Google manipulates its search results manually, according to documents the The Daily Caller obtained in April. Two policies dubbed the “misrepresentation policy” and the “good neighbor policy” inform the company’s blacklist, which Google’s Trust & Safety team maintains, the Caller report noted.

A number of conservative news sites are included in Google’s blacklist, according to the Caller’s documents. Gateway Pundit, Matt Walsh’s blog, Gary North’s blog “teapartyeconomist.com” and The American Spectator are but a few websites that Google blacks out.

Google CEO Sundar Pichai has continued to deny claims that the company manipulates search terms. “This is working at scale, we don’t manually intervene on any particular search result,” he told lawmakers in February, referring to questions about why search terms for “idiot” returned a photo of President Donald Trump.

Tech experts have expressed concerns that most tech companies are not up to the task of distinguishing between legitimate content and hate speech.

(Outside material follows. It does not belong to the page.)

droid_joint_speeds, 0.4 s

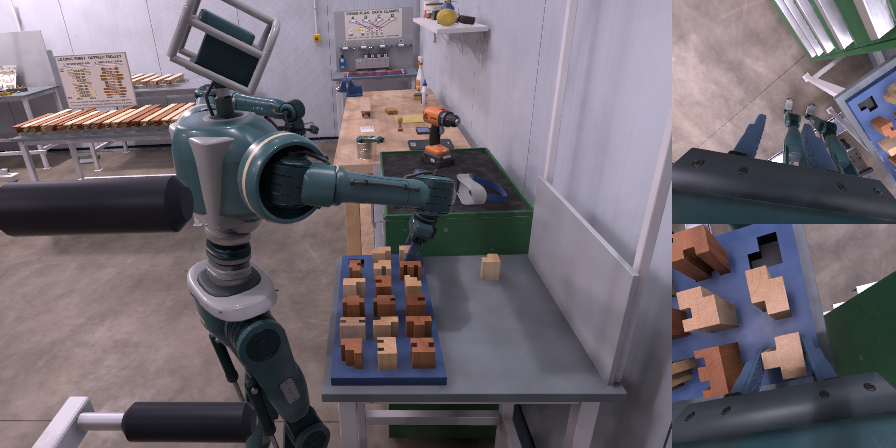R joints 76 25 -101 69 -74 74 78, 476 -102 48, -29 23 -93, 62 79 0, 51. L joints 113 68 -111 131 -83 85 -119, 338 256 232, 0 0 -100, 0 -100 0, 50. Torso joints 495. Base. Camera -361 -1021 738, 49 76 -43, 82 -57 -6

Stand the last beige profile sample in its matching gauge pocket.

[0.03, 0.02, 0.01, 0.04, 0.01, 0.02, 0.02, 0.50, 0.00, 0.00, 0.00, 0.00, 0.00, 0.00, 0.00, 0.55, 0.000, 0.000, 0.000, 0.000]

Emily Williams, a data scientist and founder of Whole Systems Enterprises, for one, argues that Facebook’s lack of transparency about the frailties of its artificial intelligence-deep learning instruments makes it difficult for people to understand why and how content is being throttled. She believes most algorithms have a 70% success rate, meaning roughly 30% of the time platforms are unintentionally nixing content.

“We have no insight into the methodology these researchers used. Other researchers have found exactly the opposite. The fact is that like Google search and Google News, our top stories feature has absolutely no signal for a story’s political point of view and simply reflects the overall corpus of news and information on the web,” a Google representative told The Daily Caller News Foundation.